Sam Spade’s (and William Spider’s) indispensable lady.
1941
Producer William Spider would feel lost without petite,
titian-haired Lurene Tuttle, who plays Effie Perrine on The Adventures of SamSpade (CBS, Sundays, 8 P.M., EDT).
It isn’t just that Effie as played by Miss Tuttle, is a
special kind of Girl Friday- it’s Lurene’s ability to play almost any kind of
feminine role. When every the script calls for a gun moll, a slinky confidence
woman, a grandmother, an adventuress, a Main Line debutante, it’s Lurene’s name
that Bill Spier pencils in for the part. Actually, Lurene’s favorite part on
the show is not that of Effie, but Spade’s talkative landlady. There’s scarcely
a radio program on which Lurene hasn’t been heard, but she’s no radio
Cinderella. She came to radio as a stage actress seasoned by seven years of
trouping in stock. She played her first part-at seventeen- in a Burbank,
California, garage. And for a considerable period, she was a pillar of the
Pasadena Play-house group.
Lurene was born with actor’s blood in her veins.
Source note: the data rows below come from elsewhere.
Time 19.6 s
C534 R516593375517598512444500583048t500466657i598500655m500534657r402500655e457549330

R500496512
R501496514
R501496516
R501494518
Her father,
O.V. Tuttle, was a minstrel man and her ninety-year-old grandfather, Frank
Tuttle, taught dramatics in college and at one time managed the opera house in Angola,
Indiana. From the time she was five Lurene wanted to be an actress, and her
first appearance was a ring-bearer in a minstrel show.
The Hoosier-born trouper has always had a soft spot in her
heart for her home state. And she frequently returns to Indiana to visit her
family at Pleasant Lake. The home folks have been able to see as well as hear
their favorite actress since 1947. For in that year she made her screen debut
as a featured player in “Heaven Only Knows” with Robert Cummings, Brian Donlevy
and Marjorie Reynolds.
Orson Welles afterward featured her in his “Macbeth” and
then she was cast as Girl Friday to Cary Grant in “Mr. Blandings Builds His
Dream House.” Only her many radio billings prevent her from appearing in more
movies.
An actress all her life, Lurene Tuttle, still “dies several
deaths” before each performance, but once she’s made her entrance on a movie
sound stage or steps to mike, she forgets herself in the part she is playing.
Right now she teaches a class in acting at the University of Southern
California. At home her chief interest is her teen-age daughter, Barbara, who
yearns to follow in her mother’s footsteps. The firl is already developing into
a promising singer with an unusual style.